Chaitanya has developed as an actor, and it’s obvious he has worked hard and really improved his dancing. He handled the demanding action sequences well, and the multiple camera angles and slo-mo replays meant he had to deliver in those scenes or they wouldn’t have worked at all. He does look rather embarrassed by a few of his outfits, but by the time we get to the lilac satin band-leader costume he seems to have become resigned to his fate. The lurid checked lunghi in the final song doesn’t faze him at all but he seems to suffer from Thrust Reluctance.
He’s also committed to the wet look throughout the film, indulging in a number of activities guaranteed to keep him slightly soggy.
Rahul Dev is excellent as the evil RD and his execution of a rival involving a prosthetic leg was rather special. Although Kelly Dorjee doesn’t turn up quite as often he makes up for it by some inspired sneering behind his ever present sunglasses.
But that’s all the good stuff. The story is weak and the white slave trade link pathetic. The comedy with Brahmi, Ali and various others all falls very flat and mainly involves racist and sexist jokes. It’s all unnecessary and not even remotely funny. Venu Madhav is mildly amusing but totally unnecessary as is MS Narayana. The pace of the first half is too slow as time is spent on laborious set-ups and establishing characters who lacked substance or who disappeared. There were silly errors; in the Super 8 film of baby Ria and her mother, there is someone in shot using a digital video camera. And don’t get us started on Hair Continuity – it was all over the place (literally).

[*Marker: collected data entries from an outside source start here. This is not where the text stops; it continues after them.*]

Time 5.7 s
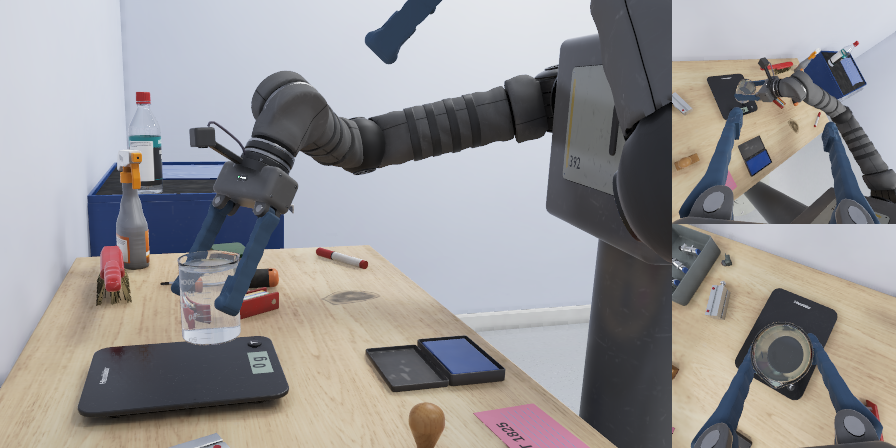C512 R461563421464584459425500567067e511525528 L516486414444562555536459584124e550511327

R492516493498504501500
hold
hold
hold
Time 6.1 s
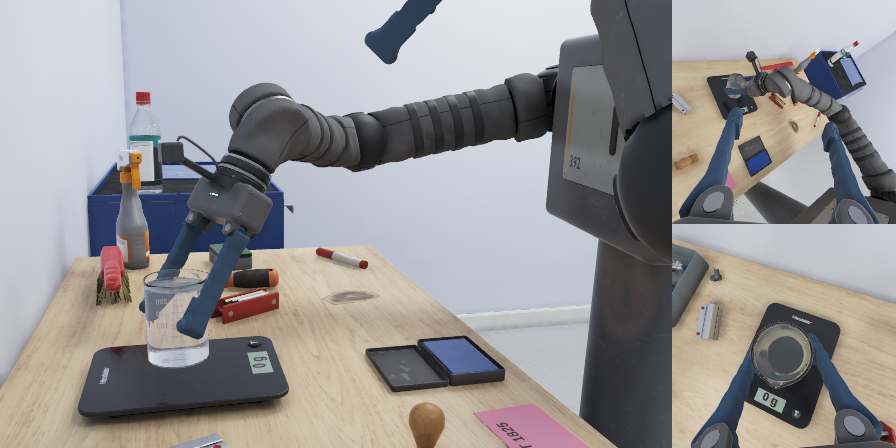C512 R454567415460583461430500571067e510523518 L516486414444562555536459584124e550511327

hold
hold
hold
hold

Chaitanya is more amusing in some lighter moments than any of the ‘comedians’ and those scenes suited the masala action style of the film much better. Dhada is style over substance. But it’s worth a watch for the well executed fight scenes and nicely picturised songs from a reasonably appealing soundtrack. Not a great film, but not a terrible one. And if you take nothing else away from Dhada, the phrase ‘Smoking is injurious to health’ became even more ominous.